There is little time to agree on any new instrument, as next year the EU will go into election mode, with a new parliament and commission to be ushered in.

"I am not sure it [the sovereignty fund] will ever see the light of day," a third EU diplomat said.

The absorption of the Covid-19 recovery fund by countries' economies — using and accessing the actual money — has proven to be a problem for several member states. These countries would like to extend the deadline to commit the recovery funds beyond 2026, diplomats said on Wednesday. An extension could be one way of throwing a lifeline to troubled sectors or companies impacted by the IRA.

Bending rules

The EU amended its subsidy regime three times in the last three years, first in response to the Covid-19 pandemic, then the energy crisis, and now in response to the IRA.

EU Commission vice-president Margarethe Vestager last month said that the EU executive had approved €672bn state aid for EU governments under its latest crisis mechanism adopted after Russia's invasion of Ukraine.

More than two-thirds of that approved state subsidy had been used up by Germany (53 percent) and France (24 percent), followed by Italy with over 7 percent, according to a letter sent by Vestager to member states' governments.

"Mega investments are related to a couple of member states, it is crucial that all EU countries have access to funds," the third diplomat warned.

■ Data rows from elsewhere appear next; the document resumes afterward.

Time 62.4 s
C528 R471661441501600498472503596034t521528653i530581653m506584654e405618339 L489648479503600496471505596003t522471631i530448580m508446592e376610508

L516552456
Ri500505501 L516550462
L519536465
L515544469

The economy ministers of France and Germany said on Monday that the US had agreed to address European concerns over the IRA but added that their talks with US officials in Washington did not yield any concrete proposals.

Bruno Le Maire, France's economy minister, said he and his German counterpart Robert Habeck had achieved "substantive progress" in their talks in Washington and won "assurances" that the US would seek to alleviate European concerns, Reuters reported.